Unter Kaiser Karl VI. und Maria Theresia arbeitete der aus dem deutschen Mühlhausen stammende Maler Auerbach seit 1735 als kaiserlicher Hofmaler. Ein viel weniger bekannter Maler, Johann Nepomuk Kellner, schuf in Auerbachscher Art ein Ganzfigurporträt des Kaisers, das im Kaiserzimmer des Stiftes Klosterneuburg zu sehen ist. Der Kaiser wird nicht ständig Modell gestanden haben. Für wenige Porträts stand er echt vor dem Künstler und andere ihrer Zunft schufen danach weitere Bildnisse – aber totale Kopien waren sie jedenfalls nicht – die Gesichter gleichen sich völlig. Auch das biologische Alter in den Porträts ist wahrnehmbar!

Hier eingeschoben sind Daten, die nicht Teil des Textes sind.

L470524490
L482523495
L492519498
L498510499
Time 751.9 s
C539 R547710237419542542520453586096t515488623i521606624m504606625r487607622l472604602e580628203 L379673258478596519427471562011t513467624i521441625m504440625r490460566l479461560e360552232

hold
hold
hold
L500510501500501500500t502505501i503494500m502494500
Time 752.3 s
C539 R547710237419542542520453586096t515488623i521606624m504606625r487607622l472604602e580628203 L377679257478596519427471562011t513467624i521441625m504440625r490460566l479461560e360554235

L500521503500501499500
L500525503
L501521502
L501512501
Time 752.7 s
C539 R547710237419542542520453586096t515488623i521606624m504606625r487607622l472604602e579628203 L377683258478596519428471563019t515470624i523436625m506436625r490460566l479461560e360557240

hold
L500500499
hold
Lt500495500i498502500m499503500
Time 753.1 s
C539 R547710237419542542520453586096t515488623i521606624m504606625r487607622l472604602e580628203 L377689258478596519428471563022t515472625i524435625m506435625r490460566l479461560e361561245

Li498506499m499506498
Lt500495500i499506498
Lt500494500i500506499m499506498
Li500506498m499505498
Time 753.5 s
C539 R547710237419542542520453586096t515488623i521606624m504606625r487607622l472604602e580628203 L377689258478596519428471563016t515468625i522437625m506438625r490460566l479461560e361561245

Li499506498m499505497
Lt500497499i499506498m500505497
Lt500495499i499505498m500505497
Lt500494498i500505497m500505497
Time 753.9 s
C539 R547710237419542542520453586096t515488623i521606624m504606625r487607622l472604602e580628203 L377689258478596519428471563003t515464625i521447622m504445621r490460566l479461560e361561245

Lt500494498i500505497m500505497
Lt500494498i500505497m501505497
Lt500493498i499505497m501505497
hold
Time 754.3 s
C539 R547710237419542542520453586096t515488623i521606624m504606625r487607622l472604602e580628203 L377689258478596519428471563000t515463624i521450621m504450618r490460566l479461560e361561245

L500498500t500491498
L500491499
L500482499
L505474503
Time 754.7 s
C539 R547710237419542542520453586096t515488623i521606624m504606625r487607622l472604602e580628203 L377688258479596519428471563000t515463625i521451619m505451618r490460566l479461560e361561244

Jedenfalls stand der Kaiser Modell. Wenn ich mir die Anzahl etlicher erhaltener Porträts des Monarchen ansehen, dürfte er doch nicht immer dafür Modell gestanden sein. Aber gänzliche Kopien waren die Bildnisse auch nicht, zumal sie in seiner 29-jährigen Regierungstätigkeit auch biologische Änderungen wie sie das menschliche Altern nun mal mit sich bringt deutlich einbehalten. Auch gesundheitliche Probleme spiegeln sie in der Mimik der jeweiligen Herrscherabbilder wider.
Fassen wir zusammen: Das Porträt des Kaisers musste trotz allem eine genaue Abbildung des Habsburgers sein. Es ging nur um Klarstellung seiner Person und ihres übergesellschaftlichen Standes.